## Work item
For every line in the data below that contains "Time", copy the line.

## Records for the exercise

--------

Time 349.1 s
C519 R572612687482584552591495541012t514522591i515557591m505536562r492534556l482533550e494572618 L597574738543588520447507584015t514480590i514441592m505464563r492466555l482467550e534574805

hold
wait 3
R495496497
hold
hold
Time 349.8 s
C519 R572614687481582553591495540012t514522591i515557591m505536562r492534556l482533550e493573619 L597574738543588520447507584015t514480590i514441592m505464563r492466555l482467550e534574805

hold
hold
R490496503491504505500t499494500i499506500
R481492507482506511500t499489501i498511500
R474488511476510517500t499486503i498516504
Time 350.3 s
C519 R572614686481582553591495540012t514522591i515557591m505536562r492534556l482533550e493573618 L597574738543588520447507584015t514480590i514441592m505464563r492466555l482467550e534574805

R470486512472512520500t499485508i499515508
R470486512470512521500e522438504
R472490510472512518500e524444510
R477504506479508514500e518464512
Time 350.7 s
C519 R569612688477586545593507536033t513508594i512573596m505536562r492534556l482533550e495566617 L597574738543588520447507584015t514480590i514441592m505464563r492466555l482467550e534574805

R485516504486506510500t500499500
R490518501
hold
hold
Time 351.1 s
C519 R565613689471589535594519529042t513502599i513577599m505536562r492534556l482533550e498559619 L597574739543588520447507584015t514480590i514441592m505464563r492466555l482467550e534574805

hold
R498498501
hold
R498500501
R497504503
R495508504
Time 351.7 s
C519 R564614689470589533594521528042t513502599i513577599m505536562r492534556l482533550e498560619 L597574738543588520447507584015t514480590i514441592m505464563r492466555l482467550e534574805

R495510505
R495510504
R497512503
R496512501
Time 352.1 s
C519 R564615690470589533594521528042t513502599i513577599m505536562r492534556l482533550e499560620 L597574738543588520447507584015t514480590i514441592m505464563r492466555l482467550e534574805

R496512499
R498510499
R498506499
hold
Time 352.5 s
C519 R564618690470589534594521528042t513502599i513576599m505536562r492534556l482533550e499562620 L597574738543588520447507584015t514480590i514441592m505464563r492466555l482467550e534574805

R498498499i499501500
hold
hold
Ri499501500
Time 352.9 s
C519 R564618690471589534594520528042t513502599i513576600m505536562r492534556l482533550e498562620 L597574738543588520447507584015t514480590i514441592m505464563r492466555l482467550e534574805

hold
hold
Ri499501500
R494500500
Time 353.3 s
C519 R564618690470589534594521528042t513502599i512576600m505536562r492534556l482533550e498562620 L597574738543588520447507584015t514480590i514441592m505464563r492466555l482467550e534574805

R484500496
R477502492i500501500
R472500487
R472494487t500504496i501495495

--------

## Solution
Time 349.1 s
Time 349.8 s
Time 350.3 s
Time 350.7 s
Time 351.1 s
Time 351.7 s
Time 352.1 s
Time 352.5 s
Time 352.9 s
Time 353.3 s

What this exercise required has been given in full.